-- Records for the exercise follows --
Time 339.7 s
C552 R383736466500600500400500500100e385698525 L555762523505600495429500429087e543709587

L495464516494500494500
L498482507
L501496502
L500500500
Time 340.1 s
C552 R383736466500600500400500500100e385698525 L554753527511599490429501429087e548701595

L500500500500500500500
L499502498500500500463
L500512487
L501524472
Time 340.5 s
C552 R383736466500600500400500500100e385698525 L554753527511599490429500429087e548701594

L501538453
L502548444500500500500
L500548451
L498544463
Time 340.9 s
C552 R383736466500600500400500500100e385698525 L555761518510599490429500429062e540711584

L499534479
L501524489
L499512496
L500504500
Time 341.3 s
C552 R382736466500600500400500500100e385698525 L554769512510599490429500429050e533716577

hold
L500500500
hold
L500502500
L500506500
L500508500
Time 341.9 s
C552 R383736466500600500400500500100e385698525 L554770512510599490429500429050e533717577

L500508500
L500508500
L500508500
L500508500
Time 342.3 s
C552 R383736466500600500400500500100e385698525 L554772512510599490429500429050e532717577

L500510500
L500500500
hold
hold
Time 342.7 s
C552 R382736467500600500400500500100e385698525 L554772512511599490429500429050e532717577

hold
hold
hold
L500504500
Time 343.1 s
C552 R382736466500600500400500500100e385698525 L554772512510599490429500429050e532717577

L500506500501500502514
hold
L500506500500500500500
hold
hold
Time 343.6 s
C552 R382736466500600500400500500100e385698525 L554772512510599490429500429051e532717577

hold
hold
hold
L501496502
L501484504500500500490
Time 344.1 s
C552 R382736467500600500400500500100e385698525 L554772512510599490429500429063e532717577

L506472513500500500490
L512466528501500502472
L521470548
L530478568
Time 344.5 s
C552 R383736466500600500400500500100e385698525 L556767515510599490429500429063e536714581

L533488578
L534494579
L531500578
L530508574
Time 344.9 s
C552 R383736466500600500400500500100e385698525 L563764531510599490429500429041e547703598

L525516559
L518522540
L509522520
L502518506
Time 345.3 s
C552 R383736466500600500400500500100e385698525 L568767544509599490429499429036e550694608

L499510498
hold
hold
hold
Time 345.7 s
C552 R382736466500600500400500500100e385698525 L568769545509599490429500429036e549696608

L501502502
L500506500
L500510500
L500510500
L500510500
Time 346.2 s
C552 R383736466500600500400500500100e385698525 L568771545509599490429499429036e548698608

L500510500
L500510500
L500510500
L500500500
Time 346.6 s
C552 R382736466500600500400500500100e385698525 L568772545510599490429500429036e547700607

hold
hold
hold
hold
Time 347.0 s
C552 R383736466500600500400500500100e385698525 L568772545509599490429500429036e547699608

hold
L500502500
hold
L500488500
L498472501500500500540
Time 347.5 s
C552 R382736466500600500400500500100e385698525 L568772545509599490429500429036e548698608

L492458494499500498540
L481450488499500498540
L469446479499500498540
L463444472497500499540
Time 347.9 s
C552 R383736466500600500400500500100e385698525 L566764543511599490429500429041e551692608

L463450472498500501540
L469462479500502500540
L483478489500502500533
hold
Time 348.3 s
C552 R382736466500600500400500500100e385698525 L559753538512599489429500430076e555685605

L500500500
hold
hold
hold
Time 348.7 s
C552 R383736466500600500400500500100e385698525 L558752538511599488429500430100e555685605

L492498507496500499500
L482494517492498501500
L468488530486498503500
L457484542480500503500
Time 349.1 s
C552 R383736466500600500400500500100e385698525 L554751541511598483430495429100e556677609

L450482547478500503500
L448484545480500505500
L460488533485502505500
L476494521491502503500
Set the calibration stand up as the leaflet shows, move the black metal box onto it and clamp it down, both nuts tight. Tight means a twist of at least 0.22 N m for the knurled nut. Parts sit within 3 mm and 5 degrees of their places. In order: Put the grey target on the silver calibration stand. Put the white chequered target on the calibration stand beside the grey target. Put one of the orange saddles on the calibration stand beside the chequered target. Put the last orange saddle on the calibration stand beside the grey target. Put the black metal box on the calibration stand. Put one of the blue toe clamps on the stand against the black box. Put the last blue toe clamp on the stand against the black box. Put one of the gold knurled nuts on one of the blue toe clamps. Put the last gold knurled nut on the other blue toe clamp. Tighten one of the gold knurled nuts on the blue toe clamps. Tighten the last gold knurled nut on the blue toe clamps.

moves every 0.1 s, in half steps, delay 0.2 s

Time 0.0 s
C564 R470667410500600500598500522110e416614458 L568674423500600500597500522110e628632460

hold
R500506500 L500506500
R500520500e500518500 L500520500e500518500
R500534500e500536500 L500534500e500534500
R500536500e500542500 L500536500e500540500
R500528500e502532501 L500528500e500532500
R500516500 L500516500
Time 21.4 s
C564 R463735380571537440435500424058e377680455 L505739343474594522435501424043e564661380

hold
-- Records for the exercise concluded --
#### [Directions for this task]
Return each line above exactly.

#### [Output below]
Time 339.7 s
C552 R383736466500600500400500500100e385698525 L555762523505600495429500429087e543709587

L495464516494500494500
L498482507
L501496502
L500500500
Time 340.1 s
C552 R383736466500600500400500500100e385698525 L554753527511599490429501429087e548701595

L500500500500500500500
L499502498500500500463
L500512487
L501524472
Time 340.5 s
C552 R383736466500600500400500500100e385698525 L554753527511599490429500429087e548701594

L501538453
L502548444500500500500
L500548451
L498544463
Time 340.9 s
C552 R383736466500600500400500500100e385698525 L555761518510599490429500429062e540711584

L499534479
L501524489
L499512496
L500504500
Time 341.3 s
C552 R382736466500600500400500500100e385698525 L554769512510599490429500429050e533716577

hold
L500500500
hold
L500502500
L500506500
L500508500
Time 341.9 s
C552 R383736466500600500400500500100e385698525 L554770512510599490429500429050e533717577

L500508500
L500508500
L500508500
L500508500
Time 342.3 s
C552 R383736466500600500400500500100e385698525 L554772512510599490429500429050e532717577

L500510500
L500500500
hold
hold
Time 342.7 s
C552 R382736467500600500400500500100e385698525 L554772512511599490429500429050e532717577

hold
hold
hold
L500504500
Time 343.1 s
C552 R382736466500600500400500500100e385698525 L554772512510599490429500429050e532717577

L500506500501500502514
hold
L500506500500500500500
hold
hold
Time 343.6 s
C552 R382736466500600500400500500100e385698525 L554772512510599490429500429051e532717577

hold
hold
hold
L501496502
L501484504500500500490
Time 344.1 s
C552 R382736467500600500400500500100e385698525 L554772512510599490429500429063e532717577

L506472513500500500490
L512466528501500502472
L521470548
L530478568
Time 344.5 s
C552 R383736466500600500400500500100e385698525 L556767515510599490429500429063e536714581

L533488578
L534494579
L531500578
L530508574
Time 344.9 s
C552 R383736466500600500400500500100e385698525 L563764531510599490429500429041e547703598

L525516559
L518522540
L509522520
L502518506
Time 345.3 s
C552 R383736466500600500400500500100e385698525 L568767544509599490429499429036e550694608

L499510498
hold
hold
hold
Time 345.7 s
C552 R382736466500600500400500500100e385698525 L568769545509599490429500429036e549696608

L501502502
L500506500
L500510500
L500510500
L500510500
Time 346.2 s
C552 R383736466500600500400500500100e385698525 L568771545509599490429499429036e548698608

L500510500
L500510500
L500510500
L500500500
Time 346.6 s
C552 R382736466500600500400500500100e385698525 L568772545510599490429500429036e547700607

hold
hold
hold
hold
Time 347.0 s
C552 R383736466500600500400500500100e385698525 L568772545509599490429500429036e547699608

hold
L500502500
hold
L500488500
L498472501500500500540
Time 347.5 s
C552 R382736466500600500400500500100e385698525 L568772545509599490429500429036e548698608

L492458494499500498540
L481450488499500498540
L469446479499500498540
L463444472497500499540
Time 347.9 s
C552 R383736466500600500400500500100e385698525 L566764543511599490429500429041e551692608

L463450472498500501540
L469462479500502500540
L483478489500502500533
hold
Time 348.3 s
C552 R382736466500600500400500500100e385698525 L559753538512599489429500430076e555685605

L500500500
hold
hold
hold
Time 348.7 s
C552 R383736466500600500400500500100e385698525 L558752538511599488429500430100e555685605

L492498507496500499500
L482494517492498501500
L468488530486498503500
L457484542480500503500
Time 349.1 s
C552 R383736466500600500400500500100e385698525 L554751541511598483430495429100e556677609

L450482547478500503500
L448484545480500505500
L460488533485502505500
L476494521491502503500
Set the calibration stand up as the leaflet shows, move the black metal box onto it and clamp it down, both nuts tight. Tight means a twist of at least 0.22 N m for the knurled nut. Parts sit within 3 mm and 5 degrees of their places. In order: Put the grey target on the silver calibration stand. Put the white chequered target on the calibration stand beside the grey target. Put one of the orange saddles on the calibration stand beside the chequered target. Put the last orange saddle on the calibration stand beside the grey target. Put the black metal box on the calibration stand. Put one of the blue toe clamps on the stand against the black box. Put the last blue toe clamp on the stand against the black box. Put one of the gold knurled nuts on one of the blue toe clamps. Put the last gold knurled nut on the other blue toe clamp. Tighten one of the gold knurled nuts on the blue toe clamps. Tighten the last gold knurled nut on the blue toe clamps.

moves every 0.1 s, in half steps, delay 0.2 s

Time 0.0 s
C564 R470667410500600500598500522110e416614458 L568674423500600500597500522110e628632460

hold
R500506500 L500506500
R500520500e500518500 L500520500e500518500
R500534500e500536500 L500534500e500534500
R500536500e500542500 L500536500e500540500
R500528500e502532501 L500528500e500532500
R500516500 L500516500
Time 21.4 s
C564 R463735380571537440435500424058e377680455 L505739343474594522435501424043e564661380

hold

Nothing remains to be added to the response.